Jason Burton and Professor Marc Hansen, Department of Physiology and Developmental Biology
Cancer is one of the leading causes of death in the United States. This is mostly due to a lack of understanding into the function of cancer and the different mechanisms it uses to spread. The process by which cancer cells detach from the primary tumor and spread to form metastases is known as Epithelial Mesenchymal Transition (EMT). EMT is a process whereby specialized epithelial cells undergo a transformation back to primitive, mobile cells (see figure 1). These cells can travel through the basement membranes and enter the nervous and vascular systems and spread throughout the body. This process has been well documented in MDCK (kidney) cells and can be induced by stimulating the cMET pathway by HGF (Hepatocyte Growth Factor) treatment; however, a comprehensive picture of gene activity and splicing events during EMT has not yet been compiled.
My proposed research was to design an experiment that would analyze the gene expression through various time-points of EMT. This would allow us to form a more complete picture of the processes that lead to detachment and invasion of cancerous cells into neighboring tissues. Understanding the changes in gene expression could lead to development of new targets for drug therapy and a reduction in remission of cancer. To compare the gene expression of MDCK cells undergoing EMT, we will extract mRNA from cells that have been treated with HGF for varying amounts of time, convert the mRNA to cDNA, and then sequence the DNA using Illumina Next Generation technology.
To harvest the mRNA from cells, the cells must be scraped off of the plates and spun in a micro-centrifuge to pellet the cells at the bottom of the snap-cap. Cells are then lysed with detergent and treated with RNAse to preserve intact mRNA. The cell slurry is then run through the Invitrogen RNeasy kit and isolates total RNA. We then use the Illumina Tru-Seq kit to isolate mRNA from that sample and convert the samples from single-stranded RNA to double-stranded cDNA. These samples have tags attached to the end for identification after sequencing. Samples are pooled together and mailed to Boston University where the Sequencing Core Lab sequences the DNA and returns the data. Each run of the Illumina Sequencer produces around 500 GBs of data and will need to be interpreted to define what interactions are occurring. We’ll be looking for up and down-regulation of key genes involved in cell motility and function, as well as different splice variations of RNA.
Unfortunately, the predicted timetable for completing this experiment and acquiring publication quality data was not met. Multiple road blocks were encountered along the way; some were beyond my control and others could have been fixed with better planning.

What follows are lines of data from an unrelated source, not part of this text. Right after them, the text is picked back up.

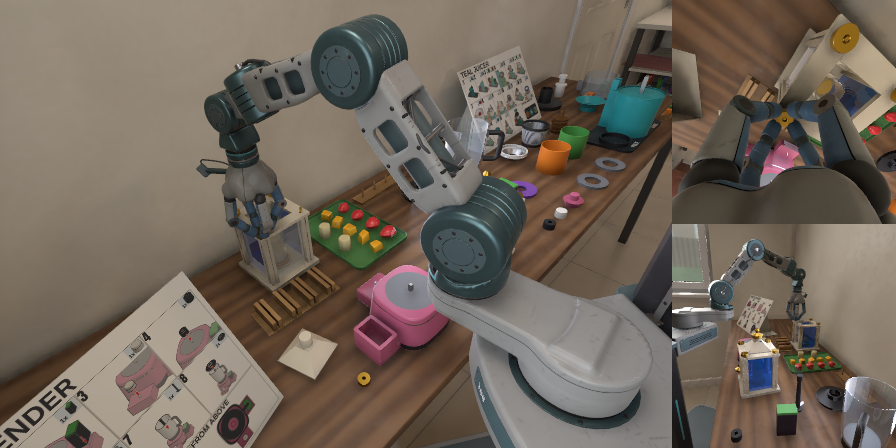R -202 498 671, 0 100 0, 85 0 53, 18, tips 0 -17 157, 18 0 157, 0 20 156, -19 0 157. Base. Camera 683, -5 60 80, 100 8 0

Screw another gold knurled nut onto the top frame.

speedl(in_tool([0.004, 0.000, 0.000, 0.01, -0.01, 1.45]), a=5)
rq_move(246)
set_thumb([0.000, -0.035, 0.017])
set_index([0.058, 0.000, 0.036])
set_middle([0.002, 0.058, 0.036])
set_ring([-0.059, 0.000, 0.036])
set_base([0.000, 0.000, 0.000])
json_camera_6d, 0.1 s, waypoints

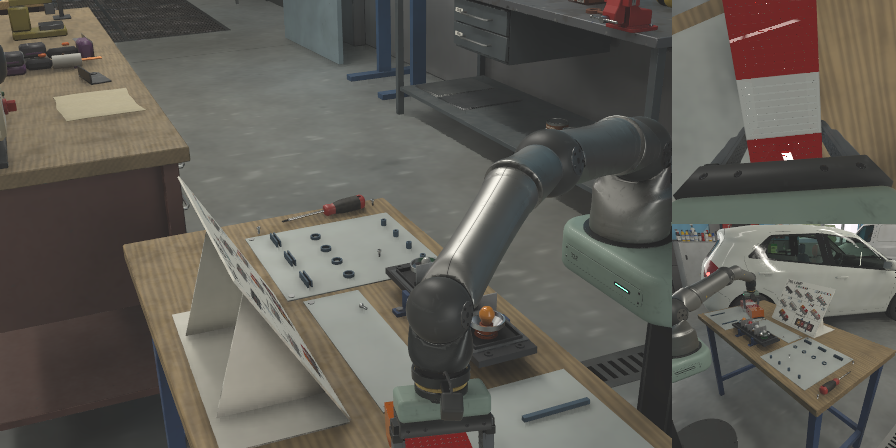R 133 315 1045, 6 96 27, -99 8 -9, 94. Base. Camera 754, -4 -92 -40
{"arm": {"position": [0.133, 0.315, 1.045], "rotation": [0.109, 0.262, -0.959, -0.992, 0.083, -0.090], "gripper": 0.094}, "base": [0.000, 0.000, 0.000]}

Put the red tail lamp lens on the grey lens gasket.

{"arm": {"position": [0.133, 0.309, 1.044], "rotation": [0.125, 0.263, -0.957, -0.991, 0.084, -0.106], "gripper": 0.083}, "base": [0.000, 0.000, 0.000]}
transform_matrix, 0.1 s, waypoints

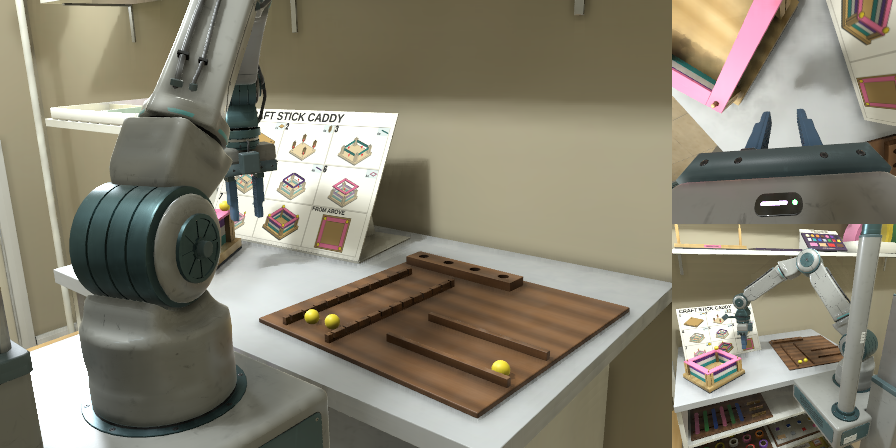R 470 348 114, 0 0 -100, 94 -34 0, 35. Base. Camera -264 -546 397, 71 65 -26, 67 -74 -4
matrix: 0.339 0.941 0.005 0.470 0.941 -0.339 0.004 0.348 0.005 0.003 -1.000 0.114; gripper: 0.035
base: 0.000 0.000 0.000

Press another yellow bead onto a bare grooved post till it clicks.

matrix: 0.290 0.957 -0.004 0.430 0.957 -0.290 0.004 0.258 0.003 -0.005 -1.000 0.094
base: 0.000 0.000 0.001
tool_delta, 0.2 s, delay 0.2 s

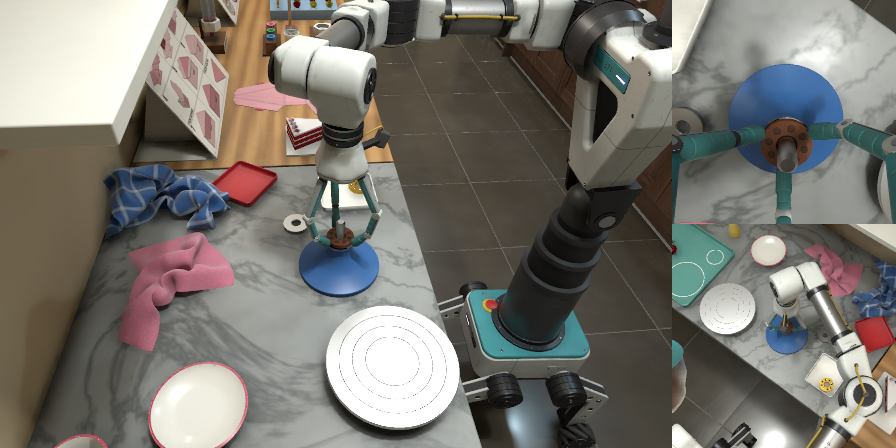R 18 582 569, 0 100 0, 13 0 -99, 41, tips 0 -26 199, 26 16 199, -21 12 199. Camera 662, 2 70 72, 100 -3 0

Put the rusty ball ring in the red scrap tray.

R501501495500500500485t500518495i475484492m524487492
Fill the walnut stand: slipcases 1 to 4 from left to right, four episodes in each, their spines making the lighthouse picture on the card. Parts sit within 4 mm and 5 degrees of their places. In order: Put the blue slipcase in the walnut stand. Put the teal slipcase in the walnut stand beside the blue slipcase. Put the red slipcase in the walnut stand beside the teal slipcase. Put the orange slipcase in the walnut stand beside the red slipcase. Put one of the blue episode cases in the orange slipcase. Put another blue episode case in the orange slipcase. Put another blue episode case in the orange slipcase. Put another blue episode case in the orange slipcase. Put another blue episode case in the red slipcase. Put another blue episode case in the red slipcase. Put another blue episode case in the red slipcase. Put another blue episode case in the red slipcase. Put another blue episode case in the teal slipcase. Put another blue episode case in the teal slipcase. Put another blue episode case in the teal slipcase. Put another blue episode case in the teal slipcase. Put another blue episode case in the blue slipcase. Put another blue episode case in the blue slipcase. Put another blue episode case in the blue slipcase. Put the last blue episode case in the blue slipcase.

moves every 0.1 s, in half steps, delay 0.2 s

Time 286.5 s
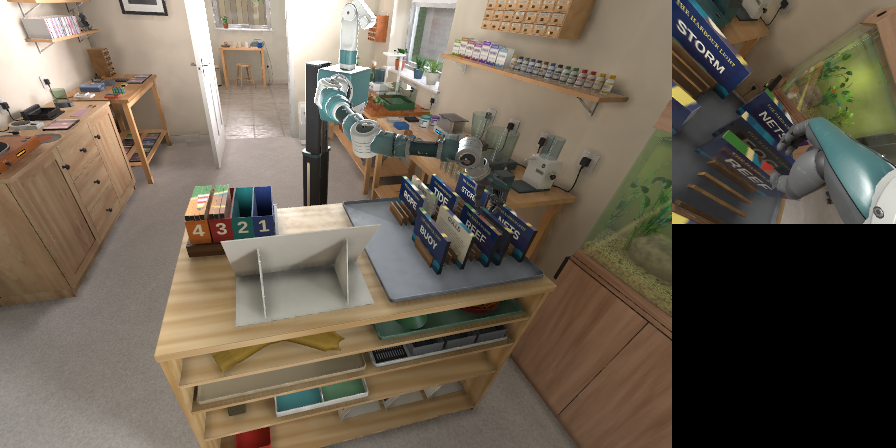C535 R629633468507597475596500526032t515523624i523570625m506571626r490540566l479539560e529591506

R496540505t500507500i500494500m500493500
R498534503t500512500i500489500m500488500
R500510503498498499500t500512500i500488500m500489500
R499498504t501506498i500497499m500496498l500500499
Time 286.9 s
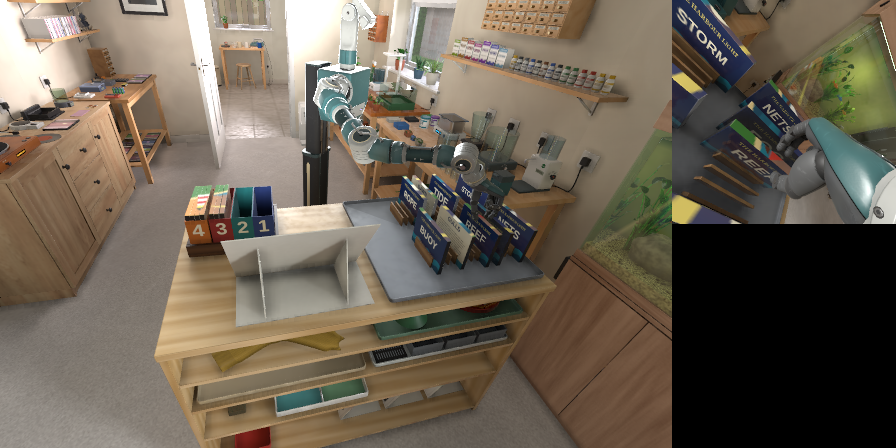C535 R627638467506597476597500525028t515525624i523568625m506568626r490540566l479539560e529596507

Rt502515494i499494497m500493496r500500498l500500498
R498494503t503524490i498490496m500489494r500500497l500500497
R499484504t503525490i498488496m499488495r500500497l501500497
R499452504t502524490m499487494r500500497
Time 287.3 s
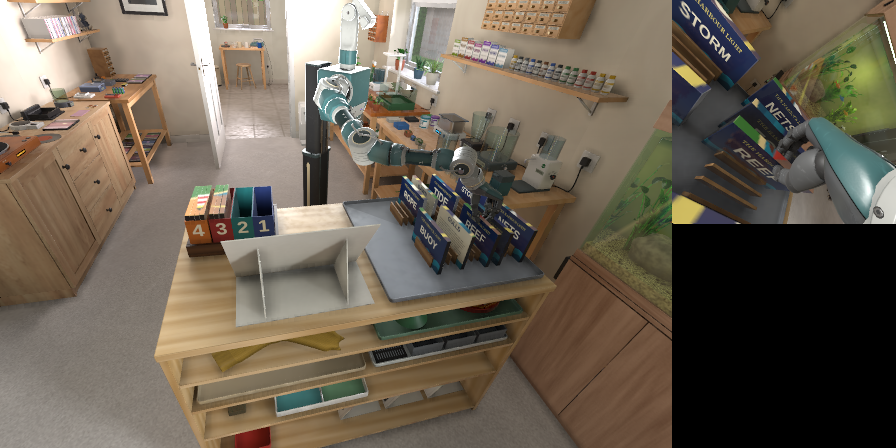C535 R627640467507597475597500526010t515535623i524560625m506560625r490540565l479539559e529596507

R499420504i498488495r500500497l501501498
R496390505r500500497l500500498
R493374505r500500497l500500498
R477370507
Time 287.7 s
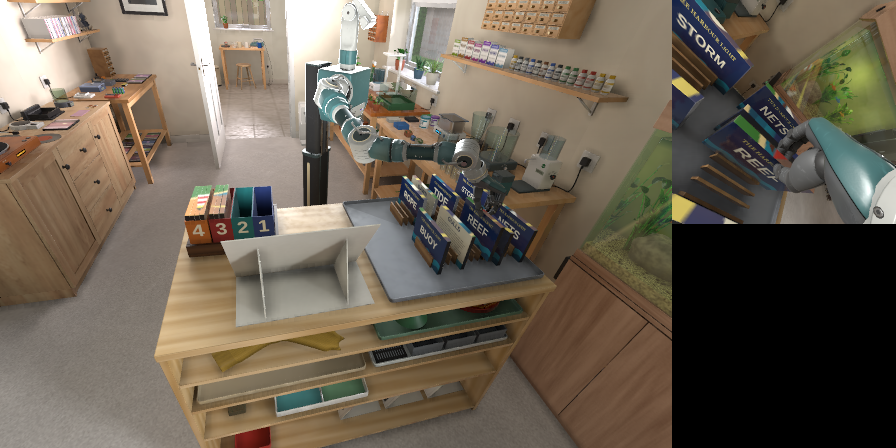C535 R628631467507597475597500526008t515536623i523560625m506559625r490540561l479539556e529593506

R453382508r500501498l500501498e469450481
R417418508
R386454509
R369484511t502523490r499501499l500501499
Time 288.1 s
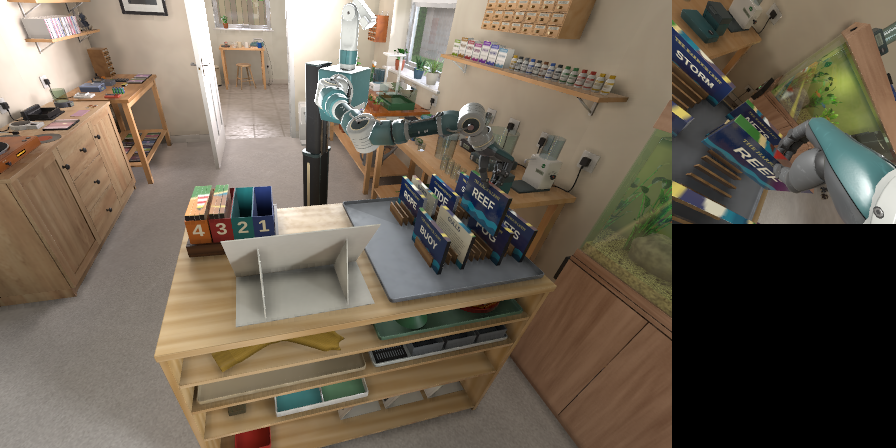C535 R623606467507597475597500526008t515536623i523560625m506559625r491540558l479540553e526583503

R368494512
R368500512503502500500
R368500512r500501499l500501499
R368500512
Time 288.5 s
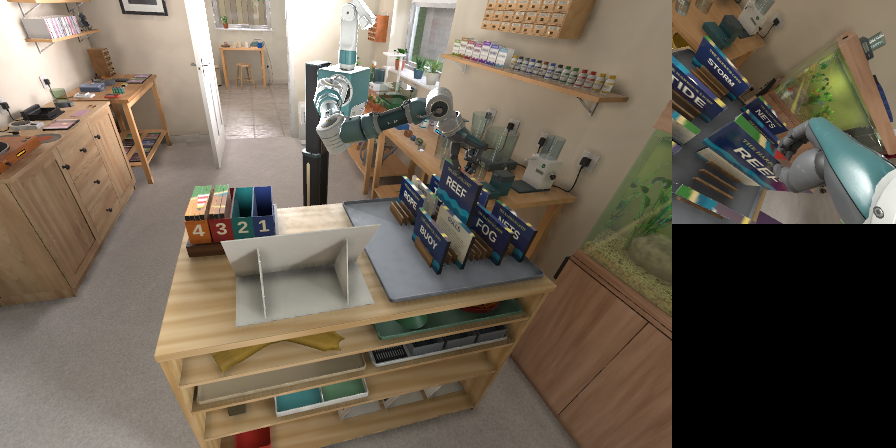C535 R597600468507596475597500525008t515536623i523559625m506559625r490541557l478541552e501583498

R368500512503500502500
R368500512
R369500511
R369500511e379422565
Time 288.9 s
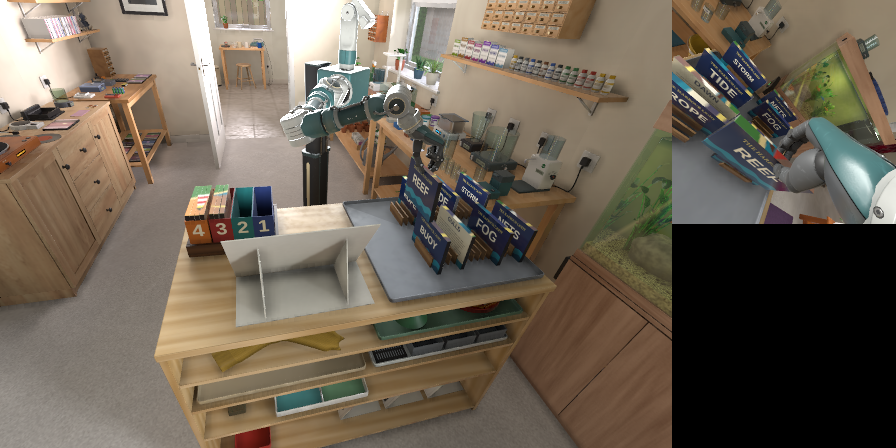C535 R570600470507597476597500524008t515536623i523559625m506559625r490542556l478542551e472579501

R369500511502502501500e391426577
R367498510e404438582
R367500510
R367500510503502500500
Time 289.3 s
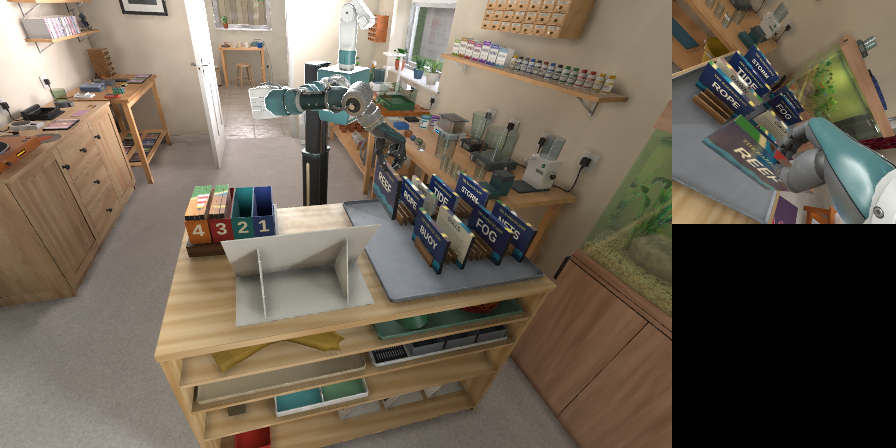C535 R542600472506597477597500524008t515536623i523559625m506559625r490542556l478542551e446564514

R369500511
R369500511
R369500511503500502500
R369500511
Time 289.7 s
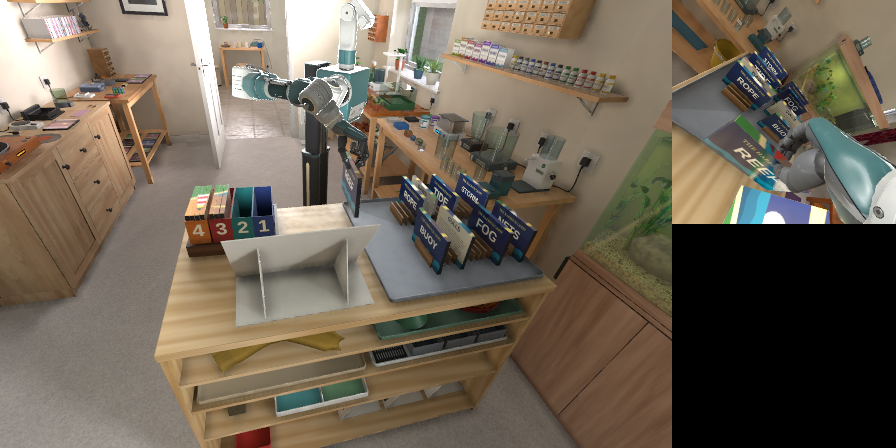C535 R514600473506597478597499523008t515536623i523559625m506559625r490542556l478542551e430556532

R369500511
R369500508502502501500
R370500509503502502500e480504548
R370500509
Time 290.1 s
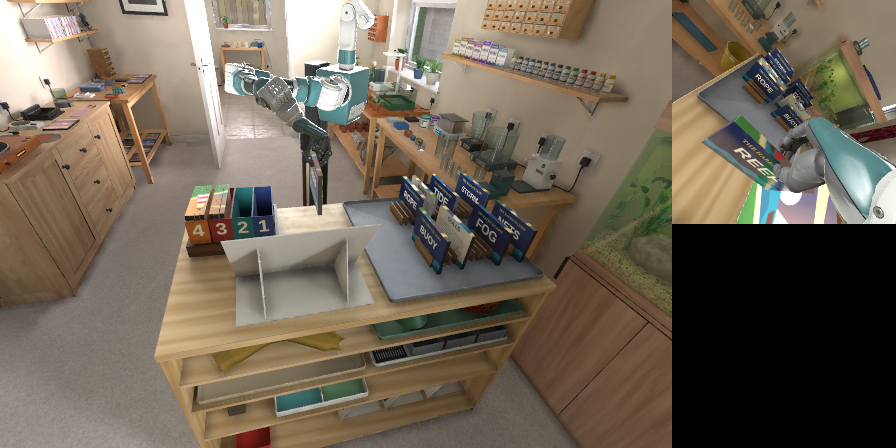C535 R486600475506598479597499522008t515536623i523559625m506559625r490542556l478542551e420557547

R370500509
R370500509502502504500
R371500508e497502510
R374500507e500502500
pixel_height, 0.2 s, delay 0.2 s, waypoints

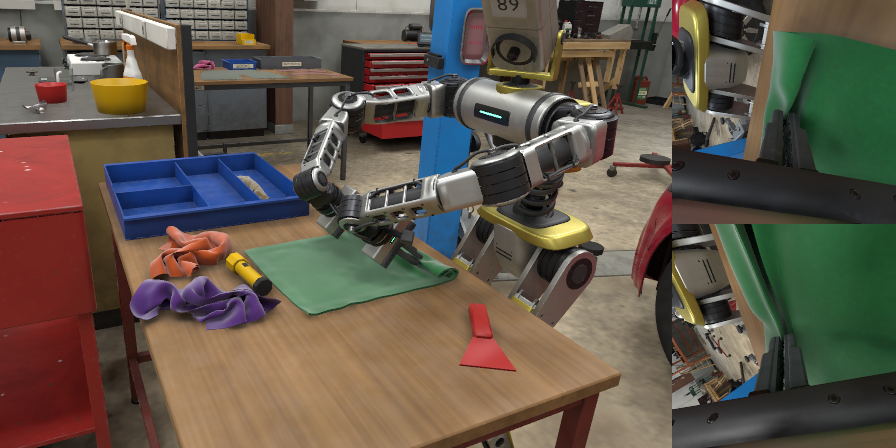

Whole mRNA sequencing techniques are brand new to the Hansen lab, and mistakes are always inherent with a first attempt in anything. An early mistake that occurred was in ordering the wrong sequencing prep kit. Illumina makes multiple kits that are used in mRNA sequencing experiments, and through lack of research and an acquisition of increased knowledge at a later point, we realized we had ordered the wrong kit. Time was used to try and make the kit work, but when it was determined it would be best to replace the kit, we decided to do so. This was followed by successive contaminations of cell growth media and the incubator, which delayed our ability to grow and prepare cell samples by two or three months. Once we had the correct kit, all the reagents needed and cells prepared, the mRNA isolation and cDNA preparation went according to plan, though delayed. These samples were mailed to Boston University at the end of May where a collaborator is working with us to run the samples through the sequencer. After waiting in the queue for a couple of weeks, the samples were run through the machine, only to encounter more complications and delays.
The Illumina machine has an attached hard drive and computer processor that converts raw data into a usable format. Data must then be extracted from that hard drive and run through another computer program before it is available to view and analyze. The hard drive associated with the machine failed and raw data had to be stored on a separate hard drive until the first was repaired. This caused a back-up in samples that needed to be run and in data that was being exported from the lab. Once that hard drive was repaired, and the data was fed through the processor, there was another fail in the secondary computer program. This means that the data was available but still not on a usable format.
Due to these delays and problems, the data is currently at this state; available, but unusable. We expect to receive the data any day now and will begin data analysis. This will be time consuming, requiring many hours of work on the computer. We hope to be able to identify factors that play a significant role in EMT and the spread of cancer to metastatic tumors. Further research will be done to compare those proteins to known pathways and determine the next steps from there. Our findings will be published in a peer reviewed journal.